ONLY 50% of Britain’s motorway network reaches a top four-star rating, says a report from the Road Safety Foundation, which critiscised the safety of run off areas.

The organisation awards four stars as the highest rating in the scale and motorways without deficiencies achieved this – some 50%. However, 78% of dual carriageways rated 3-stars but some two thirds of single carriageway trunk roads achieved only a 2-star rating, suggesting that business car drivers should avoid these where possible.

“Our assessment of trunk roads considers three key elements: the protection provided if vehicles run off the road; the risk of head-on collisions; and the safety of junctions,” explained Dr Joanne Hill, director of the Road Safety Foundation.

“Motorways are our safest roads, scoring well on two of these factors but half do not protect road users who, for whatever reason, run off the road,” Dr Hill added.

Dr Hill said the same problem afflicted dual carriageways, although they scored well on head-on collision protection.
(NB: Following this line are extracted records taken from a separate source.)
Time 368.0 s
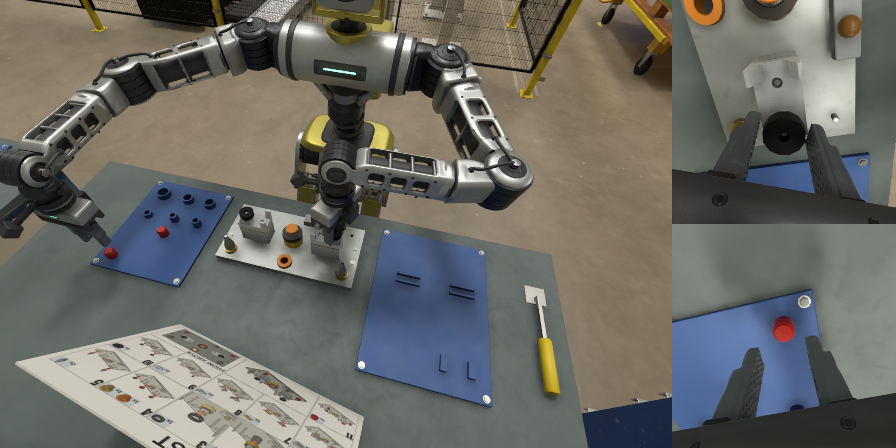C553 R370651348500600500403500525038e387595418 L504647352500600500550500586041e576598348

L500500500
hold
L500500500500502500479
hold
But single carriageways are the least safe roads to travel on.

Dr Hill provided this warning for business car managers about single carriageways: “Head-on collisions are prevented only by road markings. Where road sections have junctions, few layouts rate well.”

The Road Safety Foundation scored the UK road network using the the Road Protection Score scale produced by the European Road Assessment Programme (EuroRAP), a sister programme to EuroNCAP which measures the crashworthiness of cars.

EuroRAP says road crashes cost the British economy £18billion annually. There were 2,538 killed on all Britain’s roads in 2008. Just over half of all road deaths occurred on Britain’s motorways and rural A roads.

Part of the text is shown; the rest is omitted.